Why are we doing this?

Posted by Don Fullerton on Sep 10, 2010

Filed Under (About this Blog, U.S. Fiscal Policy)

The primary purpose of this blog is to help citizens to read the newspaper and understand some public policy debate from more analytical perspectives.  Each of us truly believes that economic analysis has something to say about the world, and particularly about public policy.  So we give examples of what economics would say about one problem or another.

Often, when I explain some economic analysis, somebody says “well, that’s just good common sense!”.   Exactly.  Good economic analysis should be just good common sense.  Think about direct effects, and indirect effects, and then line up all the pros and cons.  The problem is that good common sense is just so rare these days.  Especially in politics.

I don’t mean to make political statements here, in this blog about how to analyze economic problems.  But let’s look critically at some statements by politicians AND economists, and use some good common sense.  Consider what you’ve heard: “I support a new research and development tax credit, because it will create jobs”.  Really?  Maybe.  But that can’t be the true primary purpose.  What does your common sense say?  If the true goal were to create jobs, then create jobs!  Government could hire people, or provide specific tax incentives targeted toward new hires.  The purpose of an R&D tax credit ought to be incentives to do R&D!  It should stand or fall on those merits.

There may be plenty of good reasons to enact an R&D credit, but let’s discuss THOSE reasons.  Let’s have an informed discussion.  Most importantly, let’s help newspaper readers decipher this kind of pandering, reject it, and insist upon hearing the true advantages and disadvantages of the policy.  Let’s have an informed debate and make the best decisions.

For another example, take the current debate about whether to extend the Bush-era tax cuts that are soon to expire.  Some say that this recession is the wrong time to raise taxes, while others point to huge budget deficits that would be made worse by cutting taxes. In particular, President Obama wants to make permanent the tax cuts on those earning less than $250,000 per year, and not extend the cuts on those earning more.  (Actually, of course, you have undoubtedly noticed the semantic problem, where Republicans say it would “raise taxes”, while Democrats say “not extend the Bush-era tax cuts”).

Let’s look critically.  This debate raises THREE separate issues, where many commentators have deliberately confused the issue by talking about one when they really mean something else.  The three issues are (1) details of good tax policy, (2) the recession, and (3) how much to tax the rich compared to the poor or middle class.

First, policymakers could raise some taxes and lower others.  The analysis of good tax policy involves many such choices about each credit or deduction, which requires details and debate on each such feature of the tax code.  Raising or lowering the rate of tax is not the only option; policymakers COULD provide targeted credits (i.e. for jobs or for R&D), or they could simply enforce existing laws and collect from those who currently cheat!

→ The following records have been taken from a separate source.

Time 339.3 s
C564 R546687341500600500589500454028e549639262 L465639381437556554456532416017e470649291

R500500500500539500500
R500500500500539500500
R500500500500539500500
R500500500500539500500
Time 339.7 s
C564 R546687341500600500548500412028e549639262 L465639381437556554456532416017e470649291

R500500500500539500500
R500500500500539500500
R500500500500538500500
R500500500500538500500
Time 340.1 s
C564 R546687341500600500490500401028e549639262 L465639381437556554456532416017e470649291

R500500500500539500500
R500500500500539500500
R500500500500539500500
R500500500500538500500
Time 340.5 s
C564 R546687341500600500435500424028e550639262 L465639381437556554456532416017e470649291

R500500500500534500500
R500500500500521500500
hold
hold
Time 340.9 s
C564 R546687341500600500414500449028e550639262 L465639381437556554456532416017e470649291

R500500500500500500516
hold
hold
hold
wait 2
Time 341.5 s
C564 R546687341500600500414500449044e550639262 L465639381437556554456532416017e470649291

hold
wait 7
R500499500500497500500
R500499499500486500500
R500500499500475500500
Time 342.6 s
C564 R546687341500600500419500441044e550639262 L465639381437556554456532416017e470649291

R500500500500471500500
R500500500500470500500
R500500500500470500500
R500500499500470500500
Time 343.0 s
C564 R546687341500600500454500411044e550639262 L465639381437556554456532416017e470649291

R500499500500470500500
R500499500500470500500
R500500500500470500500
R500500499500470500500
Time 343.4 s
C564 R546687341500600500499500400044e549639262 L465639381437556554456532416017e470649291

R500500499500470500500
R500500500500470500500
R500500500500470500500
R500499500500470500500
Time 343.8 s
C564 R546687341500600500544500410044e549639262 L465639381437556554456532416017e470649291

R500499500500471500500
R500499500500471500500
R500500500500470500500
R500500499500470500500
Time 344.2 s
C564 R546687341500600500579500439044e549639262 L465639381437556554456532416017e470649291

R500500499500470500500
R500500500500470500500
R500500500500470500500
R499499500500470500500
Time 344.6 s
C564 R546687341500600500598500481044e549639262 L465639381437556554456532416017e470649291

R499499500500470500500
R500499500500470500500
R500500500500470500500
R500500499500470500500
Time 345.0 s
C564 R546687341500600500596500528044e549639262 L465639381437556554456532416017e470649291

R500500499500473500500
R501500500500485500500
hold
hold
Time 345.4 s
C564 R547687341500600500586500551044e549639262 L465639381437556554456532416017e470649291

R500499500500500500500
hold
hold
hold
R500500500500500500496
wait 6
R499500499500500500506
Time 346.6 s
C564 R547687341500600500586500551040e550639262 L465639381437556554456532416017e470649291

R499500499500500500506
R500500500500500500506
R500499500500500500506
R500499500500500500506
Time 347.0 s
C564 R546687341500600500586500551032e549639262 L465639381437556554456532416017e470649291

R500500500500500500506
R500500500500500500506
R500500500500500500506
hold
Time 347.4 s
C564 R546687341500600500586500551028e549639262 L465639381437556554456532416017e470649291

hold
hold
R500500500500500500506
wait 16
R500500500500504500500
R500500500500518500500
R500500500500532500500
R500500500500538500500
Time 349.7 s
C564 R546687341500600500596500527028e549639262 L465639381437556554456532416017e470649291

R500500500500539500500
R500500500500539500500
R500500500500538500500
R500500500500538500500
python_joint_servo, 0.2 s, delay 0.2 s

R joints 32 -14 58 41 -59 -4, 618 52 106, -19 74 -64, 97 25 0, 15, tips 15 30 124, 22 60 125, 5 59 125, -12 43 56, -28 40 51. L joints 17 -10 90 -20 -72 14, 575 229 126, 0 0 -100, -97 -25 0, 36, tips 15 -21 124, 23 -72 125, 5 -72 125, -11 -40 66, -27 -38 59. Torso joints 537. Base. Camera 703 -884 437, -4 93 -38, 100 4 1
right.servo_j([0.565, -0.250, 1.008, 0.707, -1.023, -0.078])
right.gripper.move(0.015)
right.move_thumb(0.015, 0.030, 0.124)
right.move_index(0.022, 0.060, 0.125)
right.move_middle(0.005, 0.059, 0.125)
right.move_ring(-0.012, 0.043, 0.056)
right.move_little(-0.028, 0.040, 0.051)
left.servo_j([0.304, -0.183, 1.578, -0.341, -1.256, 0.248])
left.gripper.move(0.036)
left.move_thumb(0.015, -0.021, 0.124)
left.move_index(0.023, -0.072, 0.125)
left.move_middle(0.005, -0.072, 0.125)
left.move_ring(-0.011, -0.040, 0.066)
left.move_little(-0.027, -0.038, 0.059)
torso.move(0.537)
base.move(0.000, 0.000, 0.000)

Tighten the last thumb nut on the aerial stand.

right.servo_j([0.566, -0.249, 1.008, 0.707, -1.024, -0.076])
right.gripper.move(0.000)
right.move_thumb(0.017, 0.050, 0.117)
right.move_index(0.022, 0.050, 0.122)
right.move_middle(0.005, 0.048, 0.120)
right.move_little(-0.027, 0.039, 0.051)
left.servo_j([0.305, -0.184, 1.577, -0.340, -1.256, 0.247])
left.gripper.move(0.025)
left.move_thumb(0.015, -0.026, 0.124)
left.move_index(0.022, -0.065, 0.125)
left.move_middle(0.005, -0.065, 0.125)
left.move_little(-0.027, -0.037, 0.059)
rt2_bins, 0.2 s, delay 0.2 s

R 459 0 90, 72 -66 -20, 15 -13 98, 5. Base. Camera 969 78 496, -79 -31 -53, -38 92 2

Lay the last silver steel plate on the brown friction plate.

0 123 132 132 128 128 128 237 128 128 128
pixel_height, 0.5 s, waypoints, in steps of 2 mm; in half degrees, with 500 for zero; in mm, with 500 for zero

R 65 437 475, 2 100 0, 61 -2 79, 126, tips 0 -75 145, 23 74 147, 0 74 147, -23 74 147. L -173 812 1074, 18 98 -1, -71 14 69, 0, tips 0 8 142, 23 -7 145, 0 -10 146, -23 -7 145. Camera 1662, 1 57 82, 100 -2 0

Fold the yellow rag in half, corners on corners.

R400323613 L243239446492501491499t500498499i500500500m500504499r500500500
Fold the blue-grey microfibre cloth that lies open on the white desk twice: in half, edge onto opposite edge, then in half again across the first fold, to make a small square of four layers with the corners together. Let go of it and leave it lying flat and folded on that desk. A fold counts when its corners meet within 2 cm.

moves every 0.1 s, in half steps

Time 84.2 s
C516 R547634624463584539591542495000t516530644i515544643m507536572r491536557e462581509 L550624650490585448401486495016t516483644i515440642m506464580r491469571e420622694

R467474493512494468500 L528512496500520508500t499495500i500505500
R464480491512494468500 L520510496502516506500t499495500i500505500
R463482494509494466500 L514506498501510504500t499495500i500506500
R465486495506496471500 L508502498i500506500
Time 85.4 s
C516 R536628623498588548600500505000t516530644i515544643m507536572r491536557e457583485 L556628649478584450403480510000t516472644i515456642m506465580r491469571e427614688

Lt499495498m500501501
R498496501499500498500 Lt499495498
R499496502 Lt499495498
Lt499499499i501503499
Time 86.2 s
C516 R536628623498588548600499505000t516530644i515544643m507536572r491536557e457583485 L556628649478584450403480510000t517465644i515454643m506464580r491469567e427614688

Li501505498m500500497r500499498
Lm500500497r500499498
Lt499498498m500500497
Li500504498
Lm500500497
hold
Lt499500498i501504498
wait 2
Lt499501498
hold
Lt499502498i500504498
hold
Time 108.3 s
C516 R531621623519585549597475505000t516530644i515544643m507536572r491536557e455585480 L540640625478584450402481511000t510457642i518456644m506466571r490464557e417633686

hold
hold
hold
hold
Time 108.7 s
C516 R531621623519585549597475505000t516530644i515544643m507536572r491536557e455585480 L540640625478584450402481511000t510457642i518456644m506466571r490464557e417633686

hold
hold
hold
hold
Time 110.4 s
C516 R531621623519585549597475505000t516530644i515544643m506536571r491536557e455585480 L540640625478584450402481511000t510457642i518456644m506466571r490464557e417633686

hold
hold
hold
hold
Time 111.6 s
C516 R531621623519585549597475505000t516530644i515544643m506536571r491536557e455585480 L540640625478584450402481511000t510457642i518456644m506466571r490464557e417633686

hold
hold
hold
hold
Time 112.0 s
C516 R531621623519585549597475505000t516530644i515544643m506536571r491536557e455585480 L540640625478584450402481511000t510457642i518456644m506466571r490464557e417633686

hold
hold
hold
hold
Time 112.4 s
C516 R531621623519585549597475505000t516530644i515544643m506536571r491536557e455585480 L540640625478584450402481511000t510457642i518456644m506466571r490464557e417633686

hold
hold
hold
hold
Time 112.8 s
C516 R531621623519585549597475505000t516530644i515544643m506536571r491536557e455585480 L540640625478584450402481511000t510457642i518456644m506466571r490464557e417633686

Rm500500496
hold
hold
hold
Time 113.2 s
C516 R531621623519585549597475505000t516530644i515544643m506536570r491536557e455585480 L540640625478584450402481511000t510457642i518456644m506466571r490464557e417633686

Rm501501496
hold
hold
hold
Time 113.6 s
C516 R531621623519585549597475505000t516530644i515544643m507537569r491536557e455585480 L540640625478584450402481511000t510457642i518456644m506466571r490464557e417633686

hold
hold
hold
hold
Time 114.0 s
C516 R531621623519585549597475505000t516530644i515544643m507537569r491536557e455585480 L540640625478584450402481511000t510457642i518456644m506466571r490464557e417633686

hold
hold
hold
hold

Second, both sides of the debate point to the recession, as a reason to cut taxes on the middle class, or as a reason to cut taxes on the rich.  Both of those arguments are beside the point.  Politicians like to appeal to the fears of voters by invoking the recession and jobs.  But it can’t possibly make much difference to the recession whether we cut taxes on the rich, or cut taxes on the poor or middle class – for the same overall tax revenue.  

Third, the key to this debate is not whether to raise or lower overall taxes.  It’s about the balance of taxes on the rich vs. poor.  On THAT debate, economics has no special role!  It’s a matter of personal preference, ethics, or social justice.  Society must decide how much to take from the rich in order to help the poor through tax cuts or social safety net.  Both sides of the debate are being disingenuous by appealing to other arguments, that a tax cut will hurt the deficit or help the economy.  We are not debating any major tax cut or stimulus here; the debate is all about how much to tax the rich vs. how much to tax the poor or middle class, those under $250,000 per year.

Economistmom.com has an excellent insight into this debate over the actual utility of the tax cuts and what their designed goal is versus their stated goal.  I encourage you to check out her post from 9/13, “Those ‘Best for Nothing’ Bush/Obama Tax Cuts”.  In it she makes the case that “for whatever economic goal you can think of, whether short-term or longer-term, there’s some fiscal policy even better suited for that goal.  So the Bush/Obama tax cuts aren’t ‘good for nothing.’  They’re just ‘best for nothing’.”